Buchprojekt
Mystik ab 1968
Der Geistes und die Verweigerung der Subtraktion
Von Johanna Tschautscher
Eine Autobiographie
In Arbeit

Leseprobe:
Wir haben zehn Äpfel, ziehen wir sieben ab, bleiben drei. Nein, sagten die Fische, wir haben zehn Äpfel, ziehen wir sieben ab, haben wir zehn Äpfel, einen Ort, an dem sieben Äpfel sind, einen Ort an dem drei Äpfel sind, einen Ort an dem zehn Äpfel waren und nun drei Äpfel sind. Wir haben immer noch zehn Äpfel. Alles ist Addition. Nichts geht verloren.

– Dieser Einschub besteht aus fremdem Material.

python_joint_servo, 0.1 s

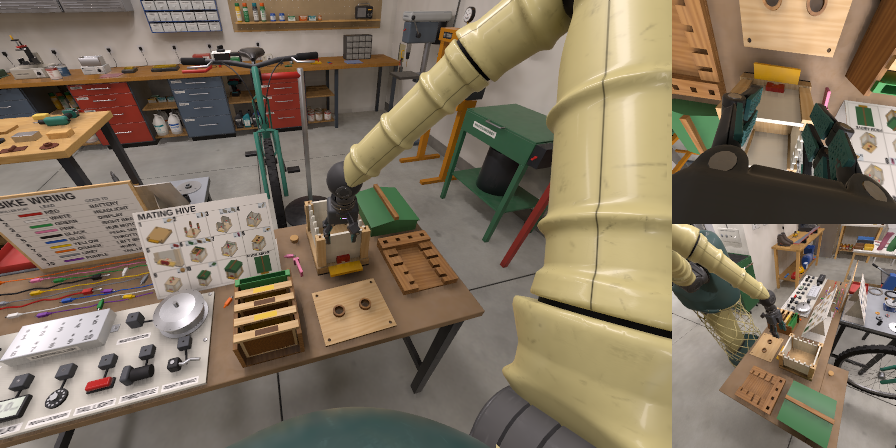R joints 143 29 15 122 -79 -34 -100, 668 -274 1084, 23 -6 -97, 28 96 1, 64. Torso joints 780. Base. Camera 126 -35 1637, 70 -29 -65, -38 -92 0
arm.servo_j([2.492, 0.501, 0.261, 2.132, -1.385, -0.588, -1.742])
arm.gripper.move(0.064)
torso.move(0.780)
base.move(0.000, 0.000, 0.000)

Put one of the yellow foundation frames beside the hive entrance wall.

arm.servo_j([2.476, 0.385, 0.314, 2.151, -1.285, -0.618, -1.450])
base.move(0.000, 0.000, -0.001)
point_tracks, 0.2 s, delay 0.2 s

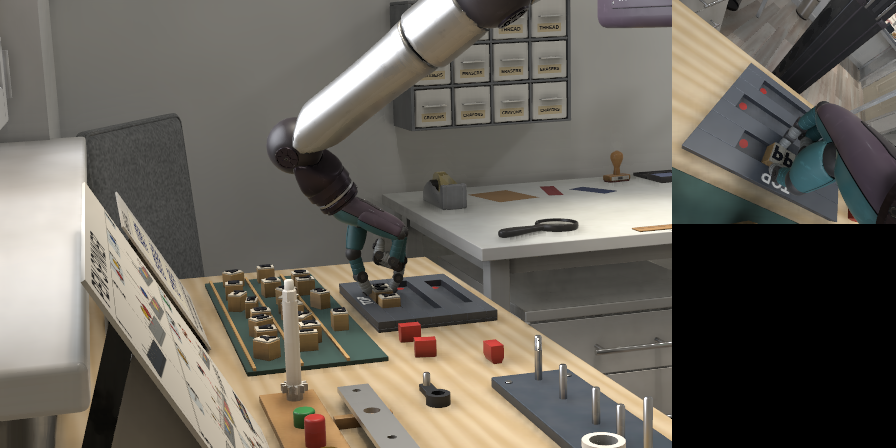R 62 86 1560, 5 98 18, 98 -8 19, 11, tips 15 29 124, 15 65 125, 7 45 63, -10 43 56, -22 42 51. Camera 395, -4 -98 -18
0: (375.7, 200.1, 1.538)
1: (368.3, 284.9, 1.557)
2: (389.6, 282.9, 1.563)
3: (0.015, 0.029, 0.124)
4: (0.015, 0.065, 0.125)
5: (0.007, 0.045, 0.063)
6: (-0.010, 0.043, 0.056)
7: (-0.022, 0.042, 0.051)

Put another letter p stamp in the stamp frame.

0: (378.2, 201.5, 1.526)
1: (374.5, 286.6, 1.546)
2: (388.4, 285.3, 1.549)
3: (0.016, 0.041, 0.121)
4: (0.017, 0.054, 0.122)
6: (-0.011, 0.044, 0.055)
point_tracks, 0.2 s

Fische bewohnen unendliche Weiten und Tiefen. Mit Leichtigkeit flitzen sie in alle Richtungen. Sie können weit entfernten Fischen Signale geben. Sie können Laute ausstoßen und an weit entfernten Orten entstehen Empfangsstationen, für Ereignisse, die abgelegen stattfanden. Bei ihnen verschwinden sieben Äpfel nicht. Nie kommt etwas weg. Immer nur kommt etwas hinzu.
Als Kind verweigerte ich die Subtraktion. Nach vielen Monaten erst konnte ich die Anforderung „etwas abziehen“ mit Hilfe meiner Unterwasserwelt einordnen und in meinem Schulheft „Minus-Rechnungen“ durchführen. Alles ist immer ganz. Die Wendigkeit der Fische siegte über die Subtraktion und später über die Division. Immer wenn etwas zerlegt werden musste, ereigneten sich in meinem Inneren Neuschöpfungen von Raum, Impuls, Bewegung, die ich als Addition wahrnahm und die mich forderten. Vernichtungen gab es nicht. Ich konnte als Kind nicht denken: Es kommt etwas weg. Ich musste wissen, wohin es kam. Alles ist da. Subtraktionen konnten ohne neue Räume, an denen ein Teil hingeschoben wird, nicht durchgeführt werden. Die Abstraktionen erhöhten sich. Die Fische wurden immer bunter, greller, wendiger, größer und bei Bedarf auch kleiner. Gelegentlich konnten sie augenblicklich unsichtbar werden und sich vollständig in Luft auflösen. Sie bildeten Schwärme und ihre Kommunikationsfähigkeit wuchs. Meine Fische wurden eine riesige Welt.
Die ersten zwei Schulwochen ging ich jeden Tag um zehn Uhr nach Hause. Viele Ereignisse addierten sich zwischen acht und zehn Uhr im Klassenraum, die Fische schimmerten prächtig. Meine Fischwelt wuchs und ich wusste sehr genau, wann dieses Wachstum Pausen brauchte. Also packte ich meine Schultasche und verließ pünktlich nach zwei Stunden das Schulgebäude.